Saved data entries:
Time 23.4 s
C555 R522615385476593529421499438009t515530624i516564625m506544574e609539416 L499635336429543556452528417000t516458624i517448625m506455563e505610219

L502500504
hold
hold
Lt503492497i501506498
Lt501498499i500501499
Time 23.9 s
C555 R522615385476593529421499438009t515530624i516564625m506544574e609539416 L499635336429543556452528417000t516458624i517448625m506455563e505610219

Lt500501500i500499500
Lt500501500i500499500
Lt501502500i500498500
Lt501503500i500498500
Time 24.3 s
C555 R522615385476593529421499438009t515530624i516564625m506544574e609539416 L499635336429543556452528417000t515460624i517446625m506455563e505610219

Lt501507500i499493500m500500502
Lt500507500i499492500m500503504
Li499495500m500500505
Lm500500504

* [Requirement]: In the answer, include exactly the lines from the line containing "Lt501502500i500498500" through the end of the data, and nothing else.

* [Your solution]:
Lt501502500i500498500
Lt501503500i500498500
Time 24.3 s
C555 R522615385476593529421499438009t515530624i516564625m506544574e609539416 L499635336429543556452528417000t515460624i517446625m506455563e505610219

Lt501507500i499493500m500500502
Lt500507500i499492500m500503504
Li499495500m500500505
Lm500500504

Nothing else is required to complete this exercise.